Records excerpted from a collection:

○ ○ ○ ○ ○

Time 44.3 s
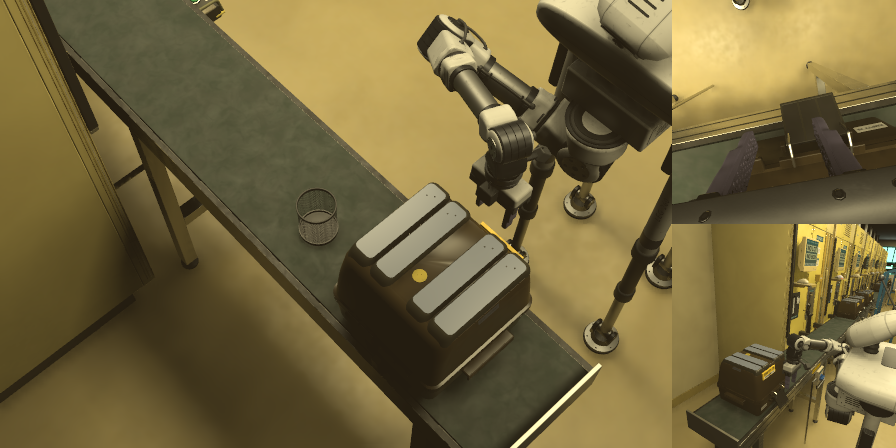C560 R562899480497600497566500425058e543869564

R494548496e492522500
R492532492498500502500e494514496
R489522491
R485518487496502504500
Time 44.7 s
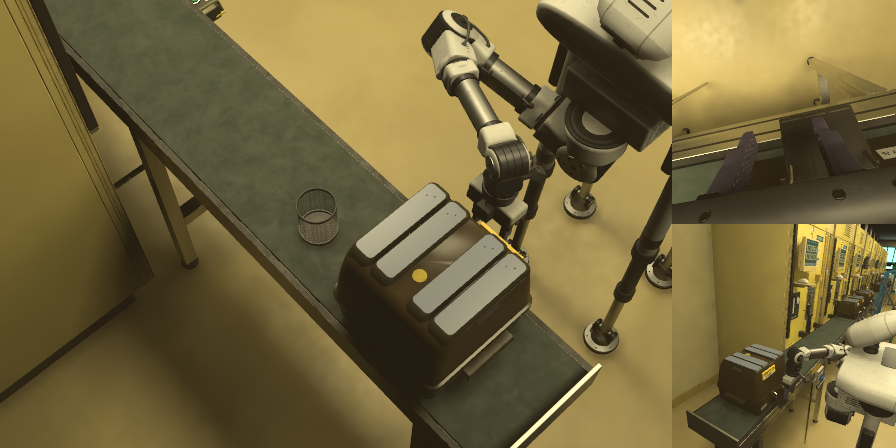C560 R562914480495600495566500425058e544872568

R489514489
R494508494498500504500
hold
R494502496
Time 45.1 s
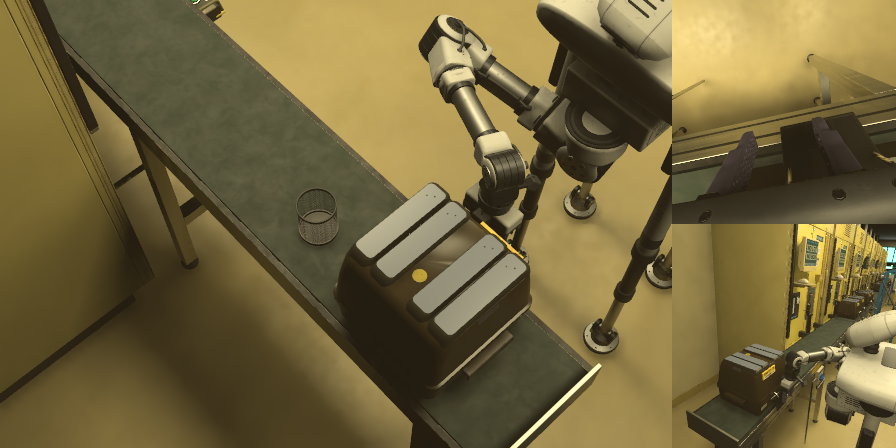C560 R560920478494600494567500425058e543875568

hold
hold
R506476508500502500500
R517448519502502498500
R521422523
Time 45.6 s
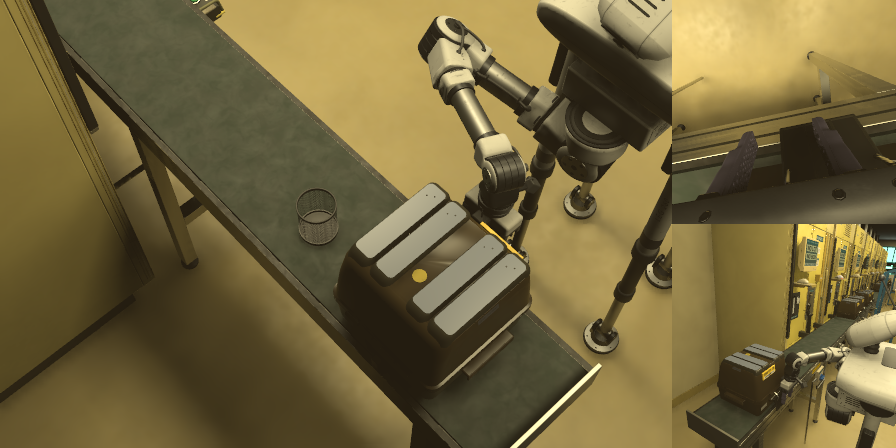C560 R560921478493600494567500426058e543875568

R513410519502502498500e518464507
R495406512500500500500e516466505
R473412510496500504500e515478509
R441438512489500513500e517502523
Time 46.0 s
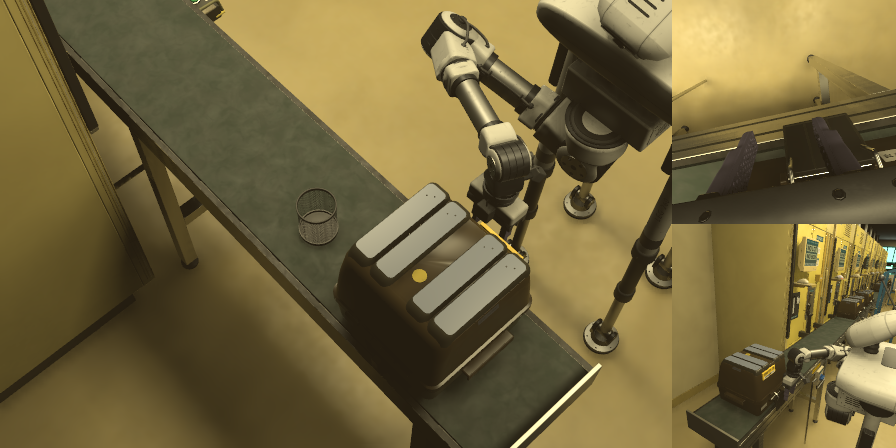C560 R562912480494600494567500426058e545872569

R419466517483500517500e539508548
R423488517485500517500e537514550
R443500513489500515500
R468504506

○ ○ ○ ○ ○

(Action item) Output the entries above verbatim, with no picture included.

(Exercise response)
Time 44.3 s
C560 R562899480497600497566500425058e543869564

R494548496e492522500
R492532492498500502500e494514496
R489522491
R485518487496502504500
Time 44.7 s
C560 R562914480495600495566500425058e544872568

R489514489
R494508494498500504500
hold
R494502496
Time 45.1 s
C560 R560920478494600494567500425058e543875568

hold
hold
R506476508500502500500
R517448519502502498500
R521422523
Time 45.6 s
C560 R560921478493600494567500426058e543875568

R513410519502502498500e518464507
R495406512500500500500e516466505
R473412510496500504500e515478509
R441438512489500513500e517502523
Time 46.0 s
C560 R562912480494600494567500426058e545872569

R419466517483500517500e539508548
R423488517485500517500e537514550
R443500513489500515500
R468504506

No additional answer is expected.